Operator Description
& Joins matchers in sequence. The result is a single list containing the results from all functions. Identical (without separators) to And().
+ As &, but the results are then joined together with the standard Python + operator.
/ As &, but with optional spaces (0 or more) between functions. If no space is found, no result is added, otherwise any found spaces are joined together into a single result.
// As &, but with required spaces (1 or more) between functions. The spaces are joined together into a single result.
| Matches one matcher from a list. The result is the result of the chosen matcher. Identical to Or().
% As |, but without backtracking between functions. Identical to First().

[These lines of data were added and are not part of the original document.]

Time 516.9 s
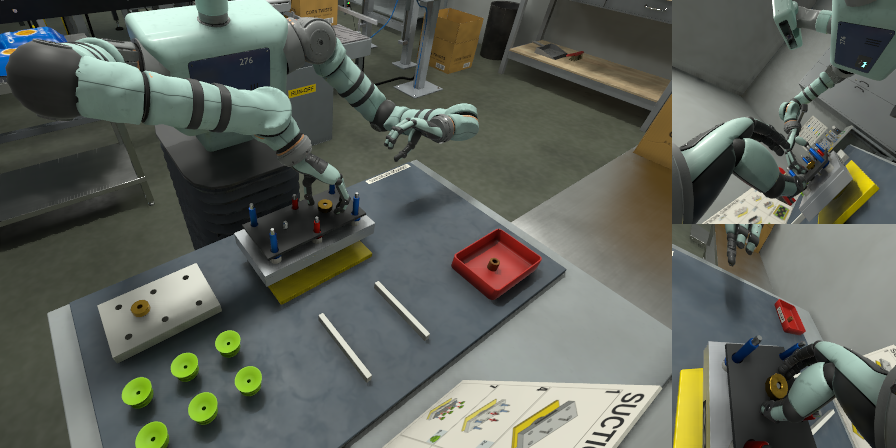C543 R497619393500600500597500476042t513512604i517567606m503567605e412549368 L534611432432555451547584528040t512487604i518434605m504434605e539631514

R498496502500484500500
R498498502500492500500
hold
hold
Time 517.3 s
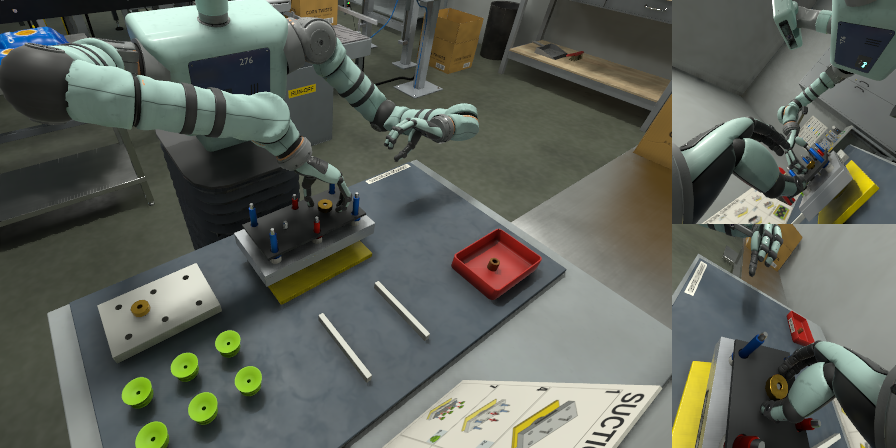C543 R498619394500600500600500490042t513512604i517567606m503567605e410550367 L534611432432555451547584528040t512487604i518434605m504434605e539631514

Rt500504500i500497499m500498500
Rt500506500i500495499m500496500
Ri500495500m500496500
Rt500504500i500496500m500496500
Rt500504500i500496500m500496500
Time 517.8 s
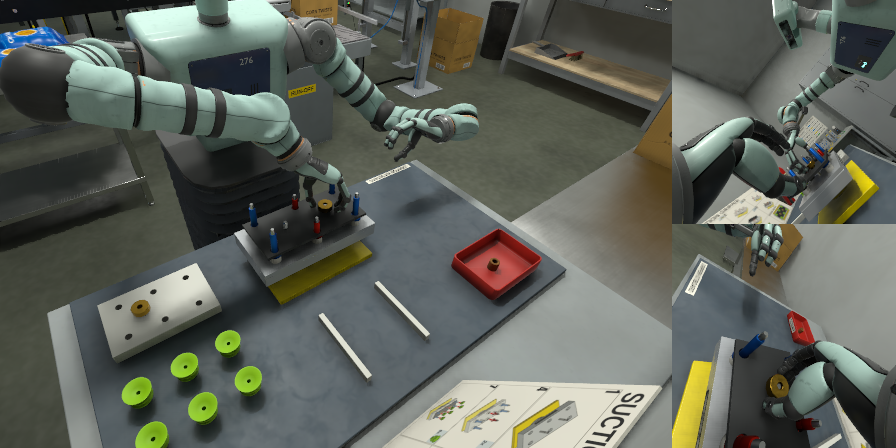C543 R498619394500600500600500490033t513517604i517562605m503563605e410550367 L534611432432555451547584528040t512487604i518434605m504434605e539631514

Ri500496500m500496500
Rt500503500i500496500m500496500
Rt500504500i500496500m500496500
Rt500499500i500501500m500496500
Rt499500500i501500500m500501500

For a discussion of backtracking see Search and Backtracking.

Prefix And Postfix Operators On Matchers

Operator Description
~ Discards the result from the matcher. Identical to Drop().
[] Repeats the matcher, with optional concatenation and separator. Identical to (without separators) Repeat() (see previous section).

Operators That Apply Functions To Results

Operator Description
>= Pass the results of the matcher (left) to the given function (right) and use the result as the new result. Identical to Apply(raw=True).
> Pass the results of the matcher (left) to the given function (right) and use the result, within a new list, as the result. If the function is a string a (string, result) pair is generated instead. Identical to Apply().
args Not an operator, but used with > to expand the list of results to be arguments (like Python’s *args convention). For example > args(myFunc) invokes myFunc(*results).
>> As >, but the function is applied to each result in turn (instead of all results being supplied in a single list argument). Identical to Map().
** As >, but the results are passed as the named parameter results. Additional keyword arguments are stream_in (the stream passed to the matcher), stream_out (the stream returned from the matcher) and core (see Resource Management). Identical to KApply().
^ Raise a Syntax error. The argument to the right is a string that is treated as a format template for the same named arguments as **.

Replacement

Operators can be replaced inside a with context using Override():

>>> with Override(or_=And, and_=Or):
>>>     abcd = (Literal('a') & Literal('b')) | ( Literal('c') & Literal('d'))
>>> print(abcd.parse('ac'))
['a', 'c']
>>> print(abcd.parse('ab'))
[...]
lepl.stream.maxdepth.FullFirstMatchException: The match failed in <string> at '' (line 1, character 3).

(think about it).

It is also possible to provide a separator that is used for & and []. With a little care (define matchers for characters before, and matchers for sentences after, the with statement) this can handle the common case of space–separated words in a transparent manner:

>>> word = Letter()[:,...]
>>> with Separator(r'\s+'):
>>>     sentence = word[1:]
>>> sentence.parse('hello world')
['hello', ' ', 'world']

Note that there was no need to specify a separator in word[1:], and that this the argument of Separator() is a rare example of a string being coerced to something other than a Literal() (here Regexp() is used).

The use of separators to handle spaces is discussed in more detail below.

Spaces

There’s a wide variety of ways to handle spaces in Lepl. A large part of the Tutorial is spent discussing this, and it’s probably the best place to look for a basic understanding.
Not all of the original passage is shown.